Our proposal about community membership of  CMPP was met with some reservation on the basis of how this could be effectively organised over such a large and varied geographical area. But our suggestion that the community council infrastructure could be harnessed was met with some interest.

The suggestion that the Cumbraes Marine Consultation Area and the coastal SSSIs of the Clyde Region could be redesigned as Cumbraes Research & Development Marine Protected Area was met with interest and support – all be it with caveat that it would require a lot of work to achieve this.

We shall submit our formal response to the consultation by the 27th May 2019 and encourage you attend a meeting, take a read of the plan and submit your own comments by this date too.

At the end of the session Counsellor Ian Murdoch thanked the CMPP team for the way that the session had been ran, which was echoed by FoFoC. The manner in which the team provided the opportunity to ask challenging questions and were prepared to discuss ideas and suggestions made a refreshing change to the adversarial lack of transparency that we have grown to expect when raising questions about Hunterston.
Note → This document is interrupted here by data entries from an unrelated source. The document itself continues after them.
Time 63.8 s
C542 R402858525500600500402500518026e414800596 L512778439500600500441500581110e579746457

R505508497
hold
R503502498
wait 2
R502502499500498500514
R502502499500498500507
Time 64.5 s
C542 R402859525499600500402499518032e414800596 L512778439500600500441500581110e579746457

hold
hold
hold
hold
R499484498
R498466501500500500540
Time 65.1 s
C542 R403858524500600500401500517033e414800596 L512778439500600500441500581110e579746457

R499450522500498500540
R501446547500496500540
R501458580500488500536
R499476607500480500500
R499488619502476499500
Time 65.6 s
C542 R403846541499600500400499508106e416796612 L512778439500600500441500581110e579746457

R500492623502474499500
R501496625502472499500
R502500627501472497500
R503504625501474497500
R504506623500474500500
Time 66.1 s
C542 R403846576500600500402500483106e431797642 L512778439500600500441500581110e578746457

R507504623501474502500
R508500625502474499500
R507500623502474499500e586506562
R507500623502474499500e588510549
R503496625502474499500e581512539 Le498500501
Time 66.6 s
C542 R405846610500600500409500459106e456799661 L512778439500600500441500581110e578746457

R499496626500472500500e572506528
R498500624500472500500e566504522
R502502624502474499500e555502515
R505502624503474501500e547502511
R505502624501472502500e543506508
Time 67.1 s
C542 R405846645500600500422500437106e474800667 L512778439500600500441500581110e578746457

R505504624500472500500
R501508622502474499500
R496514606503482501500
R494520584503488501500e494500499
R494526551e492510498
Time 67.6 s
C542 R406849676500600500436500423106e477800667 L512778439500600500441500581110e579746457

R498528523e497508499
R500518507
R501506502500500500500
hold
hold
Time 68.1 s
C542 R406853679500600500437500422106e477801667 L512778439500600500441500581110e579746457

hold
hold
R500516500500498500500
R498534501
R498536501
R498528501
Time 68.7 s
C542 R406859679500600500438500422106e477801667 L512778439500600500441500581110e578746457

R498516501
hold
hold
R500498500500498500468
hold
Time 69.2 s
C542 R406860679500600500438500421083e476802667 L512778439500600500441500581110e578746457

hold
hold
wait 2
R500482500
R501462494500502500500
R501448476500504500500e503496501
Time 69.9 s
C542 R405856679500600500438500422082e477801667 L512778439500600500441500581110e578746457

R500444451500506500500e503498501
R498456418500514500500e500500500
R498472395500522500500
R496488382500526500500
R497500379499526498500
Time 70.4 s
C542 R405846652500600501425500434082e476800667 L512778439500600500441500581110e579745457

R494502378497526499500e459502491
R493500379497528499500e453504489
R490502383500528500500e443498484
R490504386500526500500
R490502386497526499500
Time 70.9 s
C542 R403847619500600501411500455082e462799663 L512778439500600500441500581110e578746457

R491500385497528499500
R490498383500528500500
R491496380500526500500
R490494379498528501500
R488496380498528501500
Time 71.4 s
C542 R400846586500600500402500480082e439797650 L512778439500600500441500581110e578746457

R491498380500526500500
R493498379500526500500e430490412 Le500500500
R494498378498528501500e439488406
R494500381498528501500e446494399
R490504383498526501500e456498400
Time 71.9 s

Written Response to the Public Consultation

Following the public meeting we submitted our response in writing through the formal consultation route. You can read this below:

CMPP Consultation_consultation-form_3March2019_Friends of the Firth of Clyde FINAL

We will watch with interest progress of the Clyde Regional Marine Plan, and in the meantime continue to campaign against Hunterston becoming a salutary case study in the future regional plan  that serves to illustrate what happens when a fully integrated environmental assessment of complex projects, such as decommissioning, is not undertaken.